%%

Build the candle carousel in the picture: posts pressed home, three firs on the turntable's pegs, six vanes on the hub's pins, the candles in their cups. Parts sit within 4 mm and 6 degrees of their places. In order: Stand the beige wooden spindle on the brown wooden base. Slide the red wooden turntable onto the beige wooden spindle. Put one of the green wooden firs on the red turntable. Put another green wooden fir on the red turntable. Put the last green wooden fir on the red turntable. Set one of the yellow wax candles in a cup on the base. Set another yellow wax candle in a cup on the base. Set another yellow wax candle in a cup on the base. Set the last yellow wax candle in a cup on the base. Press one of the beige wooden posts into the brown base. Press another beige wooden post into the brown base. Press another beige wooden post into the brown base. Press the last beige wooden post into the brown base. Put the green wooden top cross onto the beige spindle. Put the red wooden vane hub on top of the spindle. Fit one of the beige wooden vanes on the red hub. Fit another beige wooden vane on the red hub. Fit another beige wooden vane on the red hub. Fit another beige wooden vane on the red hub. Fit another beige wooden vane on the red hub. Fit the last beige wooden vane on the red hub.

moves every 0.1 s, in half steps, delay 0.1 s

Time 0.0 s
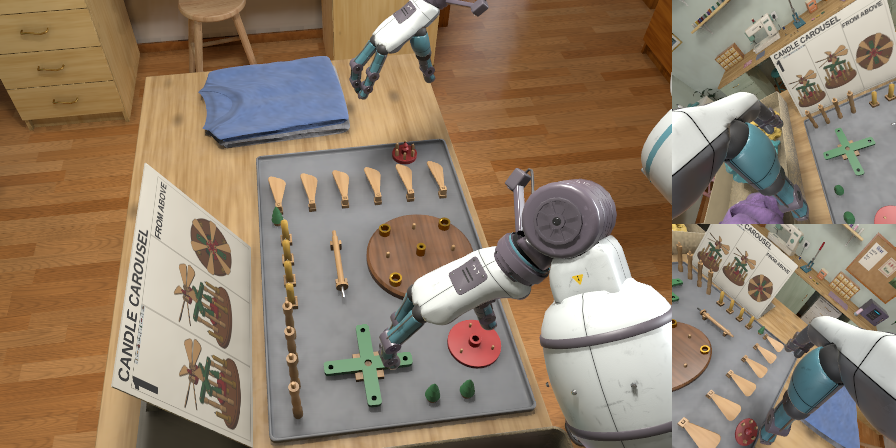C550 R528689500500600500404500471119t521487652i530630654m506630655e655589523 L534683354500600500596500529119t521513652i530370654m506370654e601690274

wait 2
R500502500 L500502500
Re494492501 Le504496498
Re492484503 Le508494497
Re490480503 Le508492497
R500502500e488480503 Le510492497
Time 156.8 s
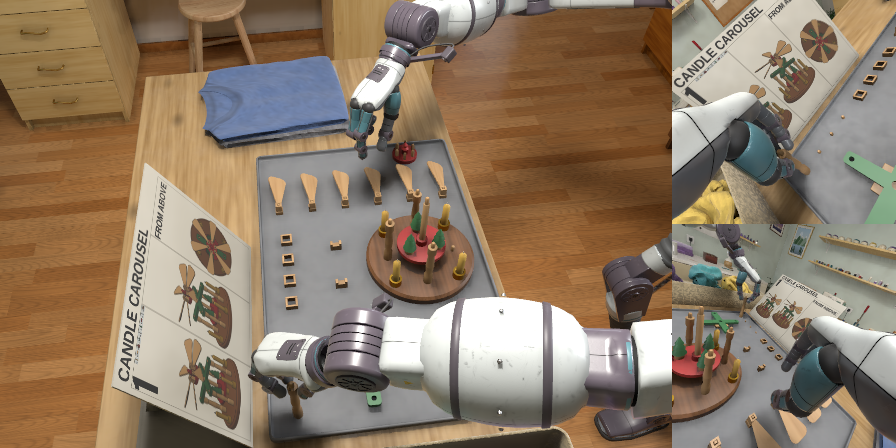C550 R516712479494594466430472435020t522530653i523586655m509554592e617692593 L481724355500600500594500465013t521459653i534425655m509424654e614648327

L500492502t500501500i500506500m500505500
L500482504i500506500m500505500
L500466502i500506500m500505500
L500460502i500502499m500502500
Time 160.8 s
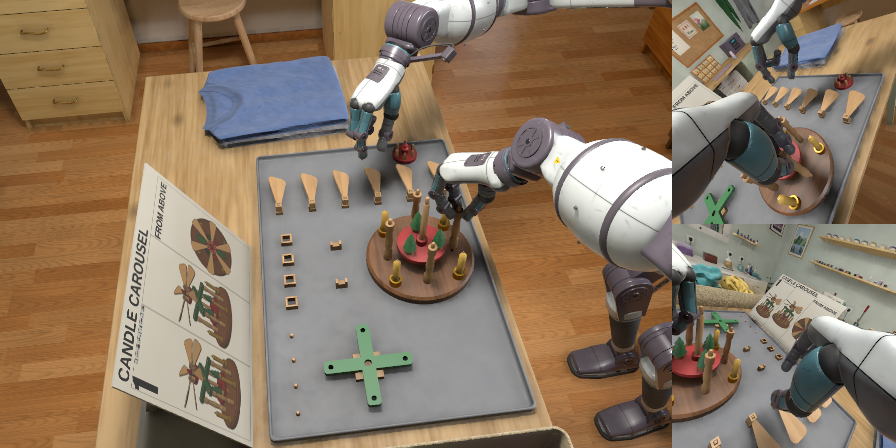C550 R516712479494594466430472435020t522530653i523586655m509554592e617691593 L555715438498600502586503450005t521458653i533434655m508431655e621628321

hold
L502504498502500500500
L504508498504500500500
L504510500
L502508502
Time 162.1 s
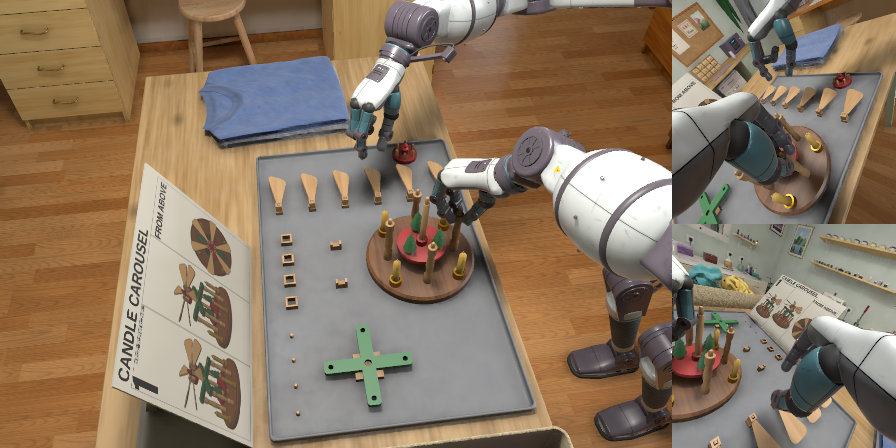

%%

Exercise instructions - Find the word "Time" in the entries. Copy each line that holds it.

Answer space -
Time 0.0 s
Time 156.8 s
Time 160.8 s
Time 162.1 s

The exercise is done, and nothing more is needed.